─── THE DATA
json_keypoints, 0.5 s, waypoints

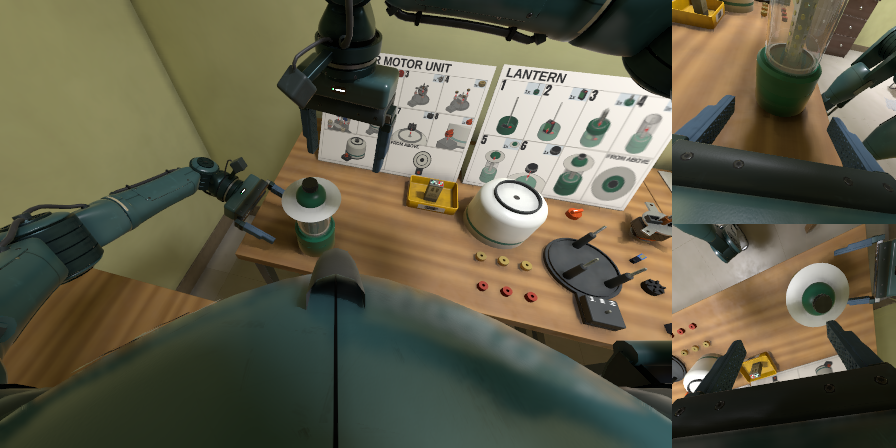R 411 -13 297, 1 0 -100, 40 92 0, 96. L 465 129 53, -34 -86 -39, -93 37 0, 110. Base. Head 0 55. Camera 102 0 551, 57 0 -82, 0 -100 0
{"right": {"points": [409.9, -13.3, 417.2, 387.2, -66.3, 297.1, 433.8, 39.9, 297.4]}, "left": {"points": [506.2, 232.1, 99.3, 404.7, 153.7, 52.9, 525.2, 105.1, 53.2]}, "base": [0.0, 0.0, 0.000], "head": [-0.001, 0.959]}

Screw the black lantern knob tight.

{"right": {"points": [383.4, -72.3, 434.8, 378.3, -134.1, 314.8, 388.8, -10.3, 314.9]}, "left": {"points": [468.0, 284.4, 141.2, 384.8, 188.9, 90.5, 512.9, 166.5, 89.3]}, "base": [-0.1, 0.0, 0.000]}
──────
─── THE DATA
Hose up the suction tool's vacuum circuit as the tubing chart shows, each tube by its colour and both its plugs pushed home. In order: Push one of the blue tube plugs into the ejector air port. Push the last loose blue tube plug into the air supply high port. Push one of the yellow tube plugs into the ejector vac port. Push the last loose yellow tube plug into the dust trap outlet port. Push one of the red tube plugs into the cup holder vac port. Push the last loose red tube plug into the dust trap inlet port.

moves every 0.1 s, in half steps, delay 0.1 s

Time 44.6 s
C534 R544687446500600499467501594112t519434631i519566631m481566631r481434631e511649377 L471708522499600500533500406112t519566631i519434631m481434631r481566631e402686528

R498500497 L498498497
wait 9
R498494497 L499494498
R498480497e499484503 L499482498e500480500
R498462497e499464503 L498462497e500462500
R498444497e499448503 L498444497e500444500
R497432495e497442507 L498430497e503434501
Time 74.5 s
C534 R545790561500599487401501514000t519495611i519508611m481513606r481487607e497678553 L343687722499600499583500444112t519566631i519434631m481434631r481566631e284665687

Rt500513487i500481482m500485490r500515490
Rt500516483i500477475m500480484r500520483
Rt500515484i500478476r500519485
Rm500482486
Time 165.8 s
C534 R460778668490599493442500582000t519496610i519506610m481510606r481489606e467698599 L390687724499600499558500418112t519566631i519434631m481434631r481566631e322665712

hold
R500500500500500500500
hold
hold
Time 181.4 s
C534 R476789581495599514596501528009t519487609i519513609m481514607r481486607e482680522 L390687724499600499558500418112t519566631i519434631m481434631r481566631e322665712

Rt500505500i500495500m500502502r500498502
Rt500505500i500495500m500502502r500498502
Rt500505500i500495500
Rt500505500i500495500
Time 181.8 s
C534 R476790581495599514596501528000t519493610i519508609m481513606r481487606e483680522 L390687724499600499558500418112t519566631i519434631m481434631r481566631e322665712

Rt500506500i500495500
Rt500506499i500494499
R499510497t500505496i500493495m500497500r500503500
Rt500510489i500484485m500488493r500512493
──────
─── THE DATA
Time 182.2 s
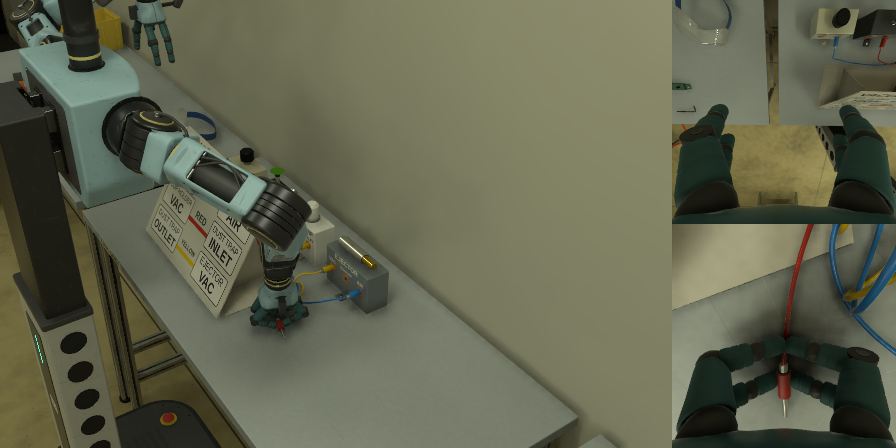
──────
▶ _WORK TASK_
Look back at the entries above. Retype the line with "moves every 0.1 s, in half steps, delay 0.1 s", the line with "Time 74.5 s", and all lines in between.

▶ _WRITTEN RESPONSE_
moves every 0.1 s, in half steps, delay 0.1 s

Time 44.6 s
C534 R544687446500600499467501594112t519434631i519566631m481566631r481434631e511649377 L471708522499600500533500406112t519566631i519434631m481434631r481566631e402686528

R498500497 L498498497
wait 9
R498494497 L499494498
R498480497e499484503 L499482498e500480500
R498462497e499464503 L498462497e500462500
R498444497e499448503 L498444497e500444500
R497432495e497442507 L498430497e503434501
Time 74.5 s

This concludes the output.